Starting at line 39, we check to see if the MySQL query, after being converted to all upper case characters, starts with the SET command. If it does, we explicitly check to see if it is SET AUTOCOMMIT=0. This was one of the commands that the attack was issuing, which the original Dionaea code wasn’t handling. If it is, then set the autocommit variable accordingly, as we’ll need to reflect this in our MySQL response packets.
If it isn’t the SET AUTOCOMMIT=0 command, lines 48 – 58 convert the query to all lower case characters, strip whitespace (some of the attacks spread the hex encoded data over a few lines), convert the query to a Python string, and then search the query looking for the string 0x4d5a which is a hex encoded (0x) version of the PE file signature (MZ) at the start of a PE file.
If the 0x4d5a string is found, the block of code between lines 61 – 72 uses a while loop to search, after skipping over the initial 0x, for the next non-valid hex character. In these attacks, this will more than likely be a ‘)’ character closing the MySQL concat() function call. The hex characters between the 0x marker and the next non-valid hex character are saved in the variable hexstr and, after creating a temporary file in Dionaea‘s downloads directory, are decoded using the fromhex() method of the built-in Python bytes object and written to the temporary file.
Lines 76 – 80 took some figuring out, as I was having problems finding any documentation about Dionaea‘s incidents. This block of code creates a Dionaea download complete incident, sets its path to the file name of the temporary file, its url to the string hex:// followed by the remote host’s IP address, the con property to the current MySQL connection object, and then calls the incident‘s report() method.

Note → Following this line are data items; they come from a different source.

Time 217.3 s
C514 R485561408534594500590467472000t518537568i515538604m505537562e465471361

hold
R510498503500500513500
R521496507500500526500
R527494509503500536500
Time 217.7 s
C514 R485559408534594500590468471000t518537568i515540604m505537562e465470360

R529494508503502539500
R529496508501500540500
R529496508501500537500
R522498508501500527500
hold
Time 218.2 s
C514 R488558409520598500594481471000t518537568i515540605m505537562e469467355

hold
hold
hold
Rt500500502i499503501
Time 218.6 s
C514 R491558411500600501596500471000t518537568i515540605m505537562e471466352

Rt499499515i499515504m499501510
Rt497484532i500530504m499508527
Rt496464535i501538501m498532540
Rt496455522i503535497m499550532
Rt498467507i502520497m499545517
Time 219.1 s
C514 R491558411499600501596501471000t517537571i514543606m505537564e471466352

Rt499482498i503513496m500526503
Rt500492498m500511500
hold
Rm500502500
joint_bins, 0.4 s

Creating a Dionaea incident means that the decoded file and associated information gets passed to the configured incident handlers. In my case, this causes Dionaea to submit the binary file to my repository, and to log the information to the SURFids database.

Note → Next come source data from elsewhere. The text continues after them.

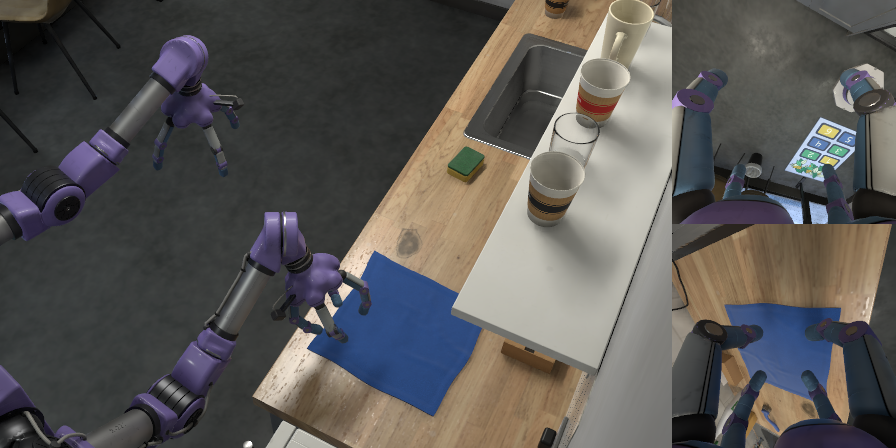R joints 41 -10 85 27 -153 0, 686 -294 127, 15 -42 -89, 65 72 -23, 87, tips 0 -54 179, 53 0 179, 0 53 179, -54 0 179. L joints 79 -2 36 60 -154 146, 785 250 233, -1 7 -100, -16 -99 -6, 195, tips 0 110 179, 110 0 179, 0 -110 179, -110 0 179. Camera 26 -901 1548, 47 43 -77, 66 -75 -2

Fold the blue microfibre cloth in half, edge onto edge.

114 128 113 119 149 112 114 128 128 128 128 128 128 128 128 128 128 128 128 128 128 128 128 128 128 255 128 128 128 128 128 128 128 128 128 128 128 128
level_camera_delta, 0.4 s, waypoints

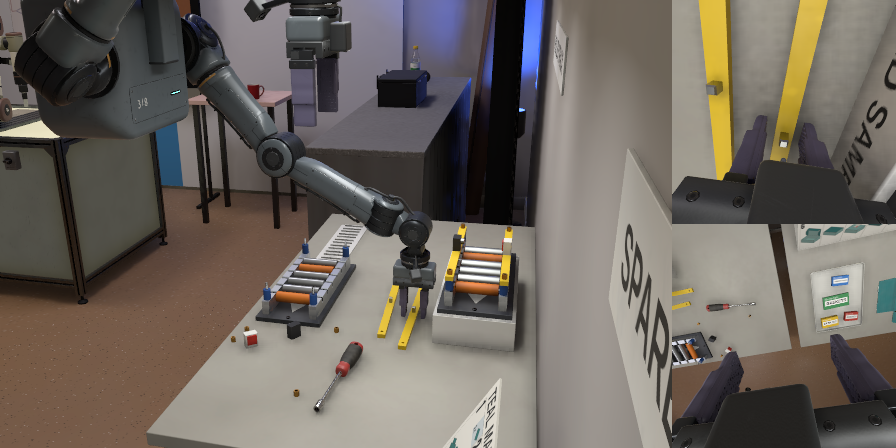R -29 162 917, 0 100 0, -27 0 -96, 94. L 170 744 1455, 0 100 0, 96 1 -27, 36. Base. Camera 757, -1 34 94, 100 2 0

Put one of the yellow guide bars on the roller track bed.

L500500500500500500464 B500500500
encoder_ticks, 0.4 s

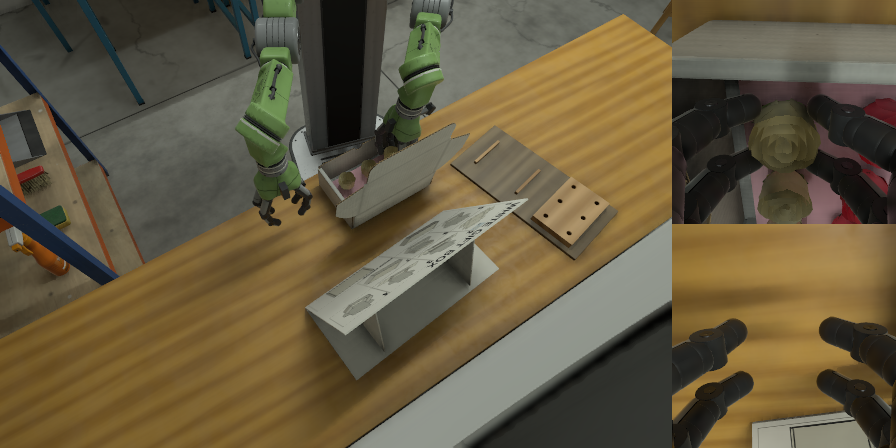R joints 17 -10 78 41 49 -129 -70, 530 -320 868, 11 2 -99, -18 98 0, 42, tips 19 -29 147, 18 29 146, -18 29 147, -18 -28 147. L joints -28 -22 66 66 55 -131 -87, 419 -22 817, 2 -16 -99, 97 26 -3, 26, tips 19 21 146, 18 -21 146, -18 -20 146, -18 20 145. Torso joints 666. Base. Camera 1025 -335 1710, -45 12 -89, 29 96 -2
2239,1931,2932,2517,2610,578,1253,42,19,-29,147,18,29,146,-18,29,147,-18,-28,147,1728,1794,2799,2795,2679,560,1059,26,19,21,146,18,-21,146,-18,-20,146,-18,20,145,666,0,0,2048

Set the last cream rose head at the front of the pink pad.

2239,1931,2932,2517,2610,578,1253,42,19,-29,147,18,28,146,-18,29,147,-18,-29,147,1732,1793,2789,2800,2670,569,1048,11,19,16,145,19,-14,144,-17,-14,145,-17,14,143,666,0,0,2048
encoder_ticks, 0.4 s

Line 82 causes Dionaea to return a successful MySQL status to the MySQL client/attacker.
The block of code between lines 89 – 107 simply handles the SELECT VERSION() command. I implemented this after some trial-and-error experimentation. I kept checking to see how Dionaea‘s response differed from that of a real MySQL server, and worked on it until Dionaea‘s response was good enough to convince the attacks to continue.

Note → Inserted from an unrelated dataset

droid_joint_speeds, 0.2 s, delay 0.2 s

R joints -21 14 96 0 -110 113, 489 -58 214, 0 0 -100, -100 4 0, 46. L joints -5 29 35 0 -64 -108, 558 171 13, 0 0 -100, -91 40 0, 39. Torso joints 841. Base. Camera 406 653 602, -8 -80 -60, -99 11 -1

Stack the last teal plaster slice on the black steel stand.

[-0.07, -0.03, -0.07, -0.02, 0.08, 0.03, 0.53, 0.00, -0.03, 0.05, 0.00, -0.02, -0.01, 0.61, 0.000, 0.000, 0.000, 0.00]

Lines 108 – 139 get interesting. This block of code implements a command that the attack was running. These lines look for the SELECT XPDL3() command.which the attack was using to call an exported function in the DLL file that it had just sent in a hex encoded string (which we decoded and saved above).
This block of code looks for the string ‘http: or ‘https:, extracts the URL from between the quotes, and creates a Dionaea download offer incident. A download offer incident causes Dionaea to download the file from the given URL before passing it to the incident handlers.
So there you have it. These Dionaea changes allow you to use Dionaea to capture the different files downloaded using the cna12.dll file that the attacks use. You can then extract connection and download information about MySQL attacks that contain a hex encoded PE file by issuing the following query against Dionaea‘s logsql.sqlite database.
select connections.*,downloads.download_url,downloads.download_md5_hash from downloads, (select connection from downloads where download_url like 'hex://%') as c join connections on connections.connection = downloads.connection and connections.local_port = 3306 where downloads.connection = c.connection;
That query will return connection and download information about any MySQL connection which contained at least one download URL starting with hex:// which, given that the only Dionaea code which uses such URLs is the code that my Dionaea patch added, will match any MySQL connections issuing a MySQL command containing the string 0x4d5a — that is, a hex encoded Windows PE file.